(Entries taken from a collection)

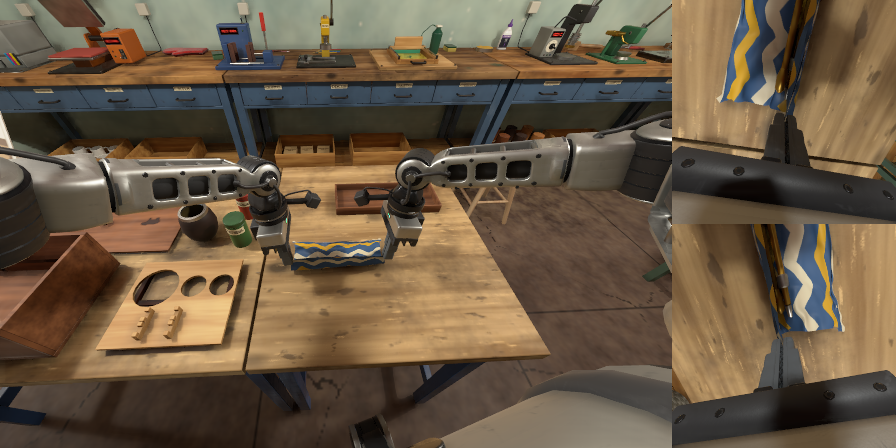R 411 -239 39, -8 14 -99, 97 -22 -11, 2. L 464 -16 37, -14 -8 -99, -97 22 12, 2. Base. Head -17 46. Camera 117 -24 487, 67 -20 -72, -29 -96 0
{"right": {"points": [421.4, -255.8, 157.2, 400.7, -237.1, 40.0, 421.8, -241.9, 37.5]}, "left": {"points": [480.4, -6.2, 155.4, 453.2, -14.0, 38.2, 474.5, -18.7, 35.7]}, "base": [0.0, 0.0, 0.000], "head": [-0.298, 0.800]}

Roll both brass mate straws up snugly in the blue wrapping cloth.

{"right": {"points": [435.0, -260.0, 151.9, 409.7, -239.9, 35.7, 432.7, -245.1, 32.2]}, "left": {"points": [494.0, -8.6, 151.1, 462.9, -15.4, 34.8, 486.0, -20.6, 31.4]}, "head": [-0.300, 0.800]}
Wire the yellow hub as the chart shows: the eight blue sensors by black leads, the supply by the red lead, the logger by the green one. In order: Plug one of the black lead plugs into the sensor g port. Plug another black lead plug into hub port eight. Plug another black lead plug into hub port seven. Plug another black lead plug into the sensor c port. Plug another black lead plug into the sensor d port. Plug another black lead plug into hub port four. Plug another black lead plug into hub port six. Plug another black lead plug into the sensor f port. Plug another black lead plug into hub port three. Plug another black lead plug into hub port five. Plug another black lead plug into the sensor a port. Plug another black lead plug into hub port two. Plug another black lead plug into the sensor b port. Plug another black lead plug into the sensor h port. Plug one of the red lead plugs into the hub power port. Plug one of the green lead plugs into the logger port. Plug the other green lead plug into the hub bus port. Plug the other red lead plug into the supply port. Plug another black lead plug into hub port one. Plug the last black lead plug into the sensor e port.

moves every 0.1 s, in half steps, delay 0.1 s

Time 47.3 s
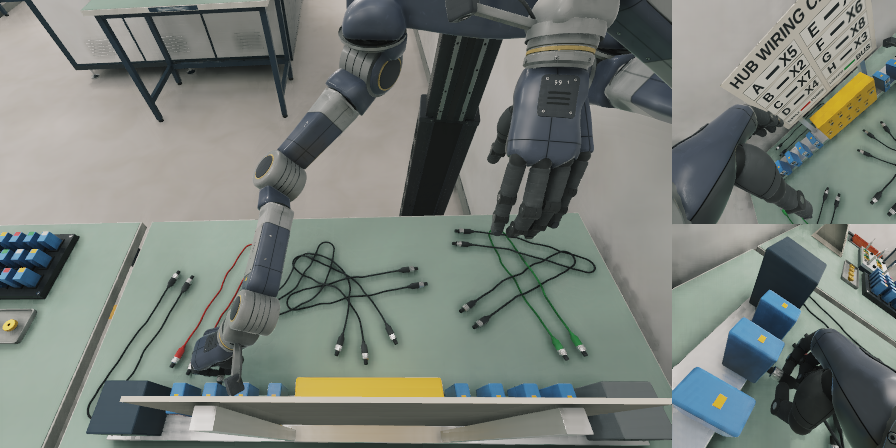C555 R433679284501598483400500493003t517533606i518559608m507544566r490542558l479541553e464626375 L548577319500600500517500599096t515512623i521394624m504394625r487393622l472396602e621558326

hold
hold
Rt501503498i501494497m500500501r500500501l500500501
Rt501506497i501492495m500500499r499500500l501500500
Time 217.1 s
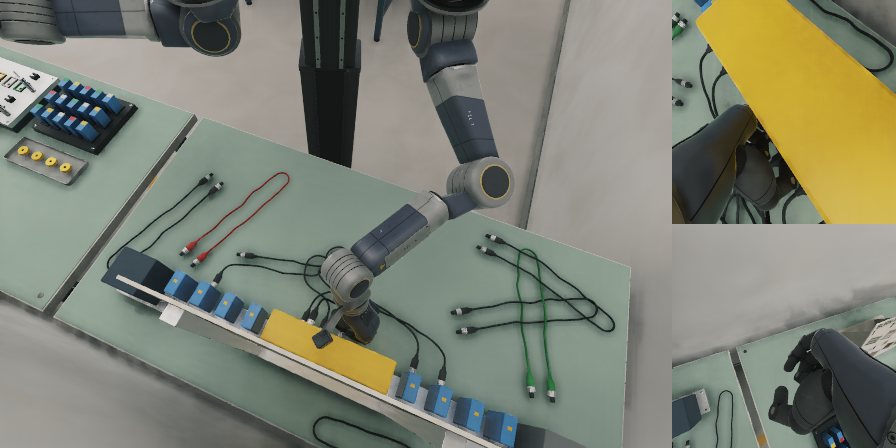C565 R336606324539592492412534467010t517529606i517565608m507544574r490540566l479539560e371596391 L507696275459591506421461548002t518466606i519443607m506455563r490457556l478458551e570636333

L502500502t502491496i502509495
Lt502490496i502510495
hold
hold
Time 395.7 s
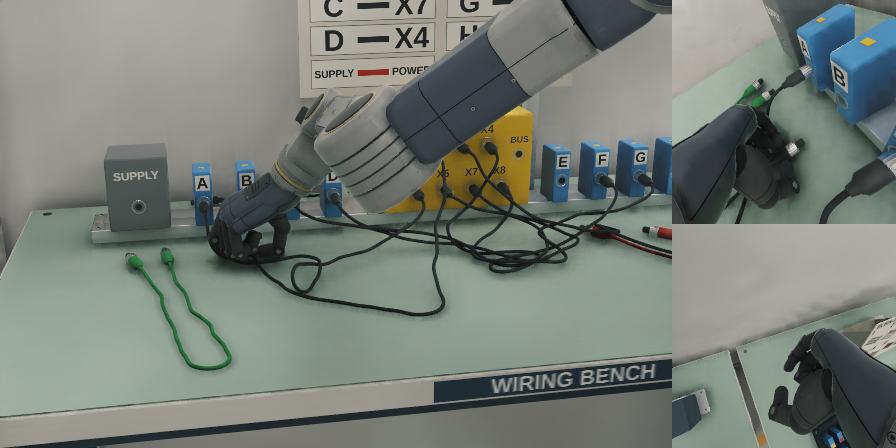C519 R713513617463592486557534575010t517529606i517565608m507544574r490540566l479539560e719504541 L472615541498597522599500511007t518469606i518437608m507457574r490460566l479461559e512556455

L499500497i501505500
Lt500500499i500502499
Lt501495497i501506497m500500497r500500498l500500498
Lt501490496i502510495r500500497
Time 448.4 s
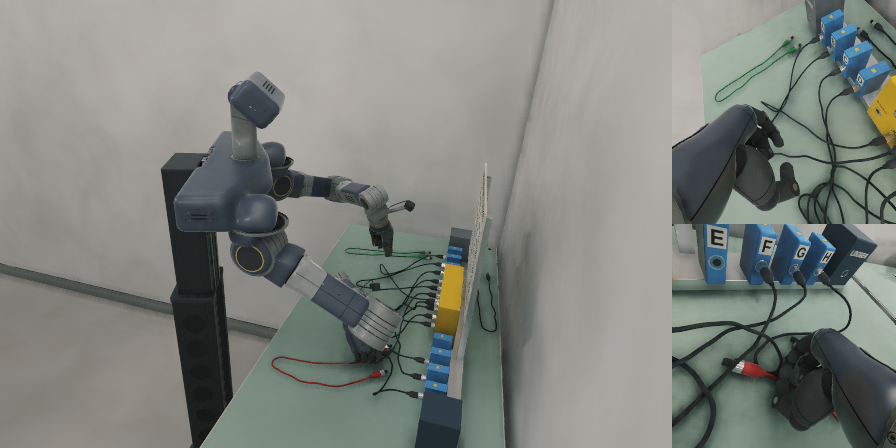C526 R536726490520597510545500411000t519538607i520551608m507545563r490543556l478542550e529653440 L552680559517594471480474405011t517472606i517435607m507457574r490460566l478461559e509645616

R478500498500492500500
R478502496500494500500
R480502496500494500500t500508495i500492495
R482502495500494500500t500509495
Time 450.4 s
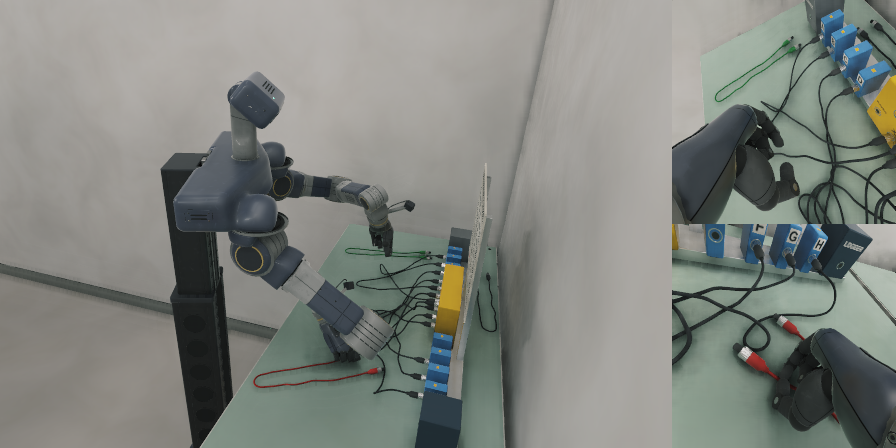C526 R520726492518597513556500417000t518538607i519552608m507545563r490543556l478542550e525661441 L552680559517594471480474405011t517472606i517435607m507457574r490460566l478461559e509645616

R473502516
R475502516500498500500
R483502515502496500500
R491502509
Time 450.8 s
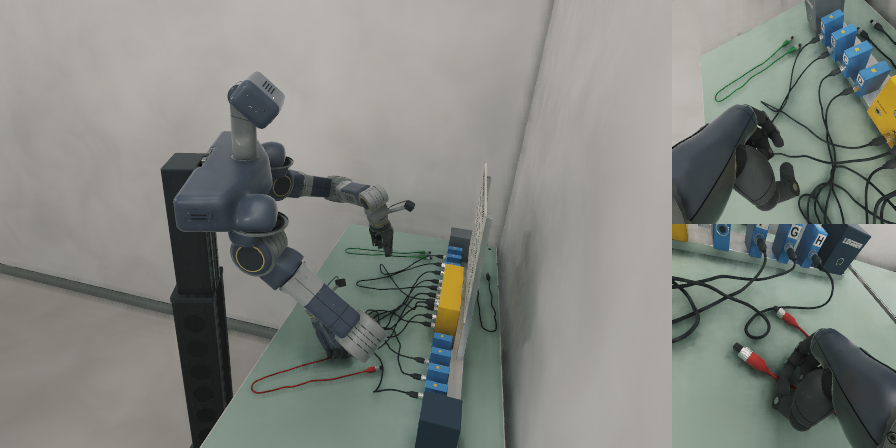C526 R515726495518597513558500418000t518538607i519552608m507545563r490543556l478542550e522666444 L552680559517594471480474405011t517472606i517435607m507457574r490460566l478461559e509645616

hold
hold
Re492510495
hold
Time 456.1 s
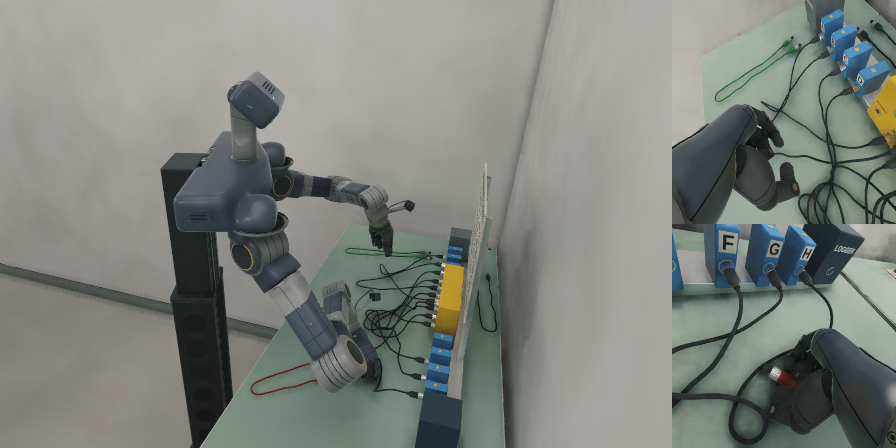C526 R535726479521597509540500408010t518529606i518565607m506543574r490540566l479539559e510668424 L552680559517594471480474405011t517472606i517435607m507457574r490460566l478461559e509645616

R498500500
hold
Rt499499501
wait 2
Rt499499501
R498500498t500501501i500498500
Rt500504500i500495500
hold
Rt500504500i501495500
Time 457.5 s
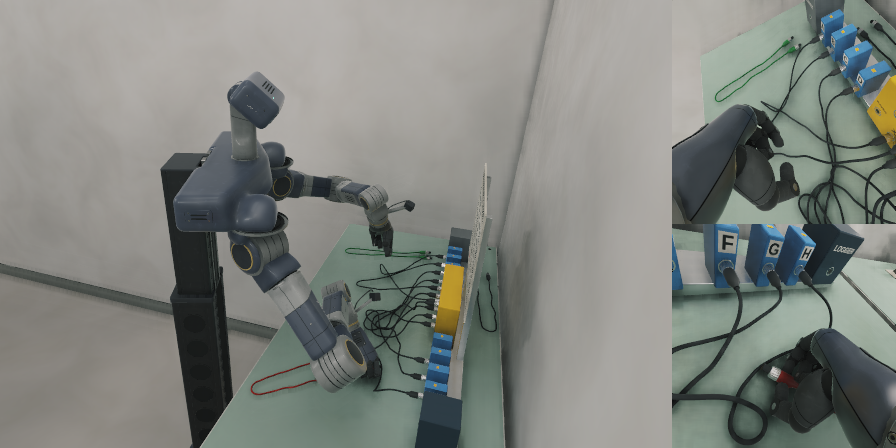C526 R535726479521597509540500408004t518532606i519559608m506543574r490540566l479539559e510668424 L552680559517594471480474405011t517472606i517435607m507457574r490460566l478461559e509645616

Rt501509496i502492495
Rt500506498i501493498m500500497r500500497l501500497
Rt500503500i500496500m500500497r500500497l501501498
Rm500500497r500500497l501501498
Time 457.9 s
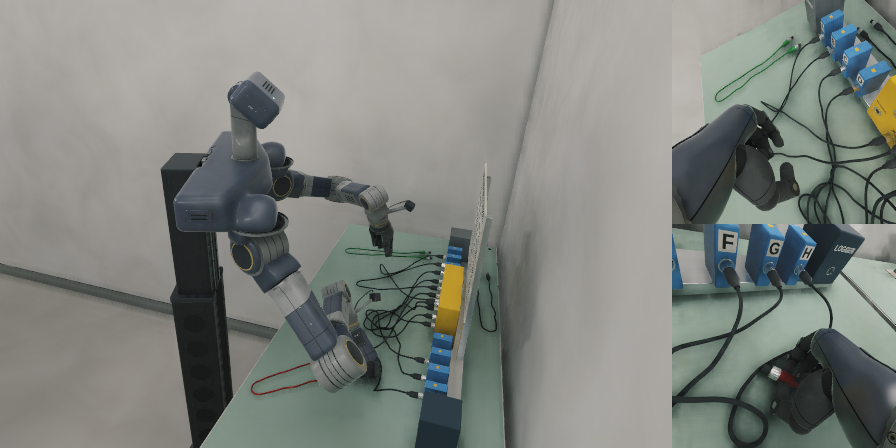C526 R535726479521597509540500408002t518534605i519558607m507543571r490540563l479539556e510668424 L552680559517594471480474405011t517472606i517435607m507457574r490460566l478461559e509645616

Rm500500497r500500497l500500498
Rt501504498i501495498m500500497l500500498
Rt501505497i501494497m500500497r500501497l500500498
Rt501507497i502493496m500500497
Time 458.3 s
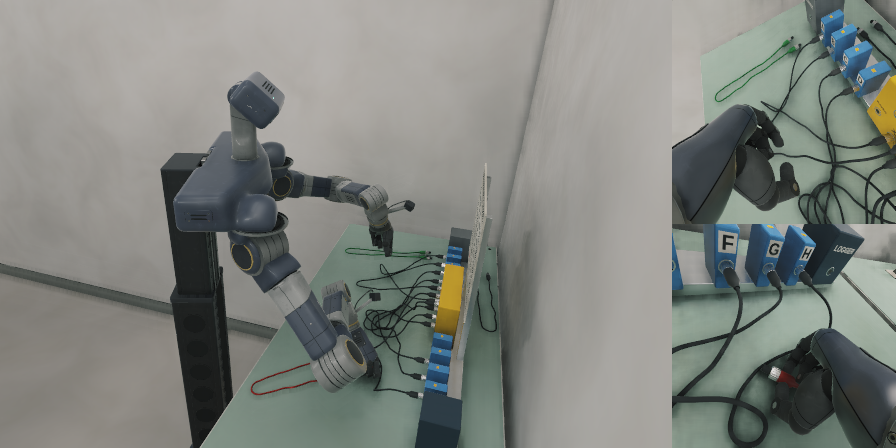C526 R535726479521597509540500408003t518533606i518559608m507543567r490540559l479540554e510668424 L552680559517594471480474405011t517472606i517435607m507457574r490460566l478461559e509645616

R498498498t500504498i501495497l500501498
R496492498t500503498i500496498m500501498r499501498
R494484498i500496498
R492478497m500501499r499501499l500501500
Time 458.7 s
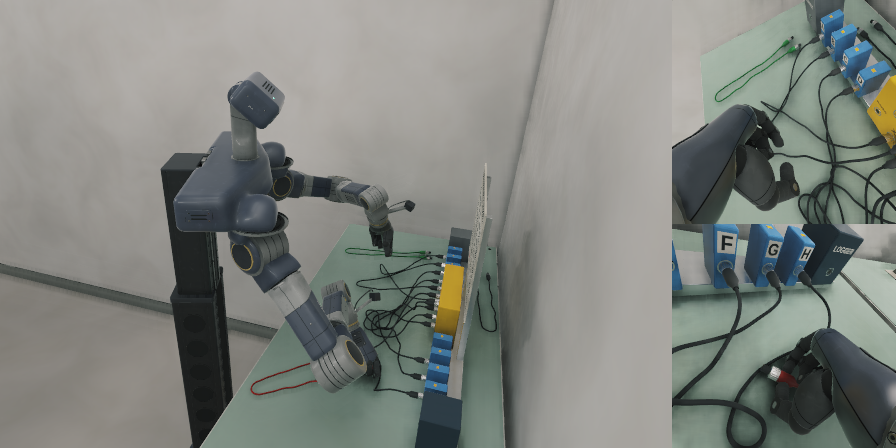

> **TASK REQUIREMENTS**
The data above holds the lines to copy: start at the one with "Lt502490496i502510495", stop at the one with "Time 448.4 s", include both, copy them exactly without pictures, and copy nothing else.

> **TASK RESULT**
Lt502490496i502510495
hold
hold
Time 395.7 s
C519 R713513617463592486557534575010t517529606i517565608m507544574r490540566l479539560e719504541 L472615541498597522599500511007t518469606i518437608m507457574r490460566l479461559e512556455

L499500497i501505500
Lt500500499i500502499
Lt501495497i501506497m500500497r500500498l500500498
Lt501490496i502510495r500500497
Time 448.4 s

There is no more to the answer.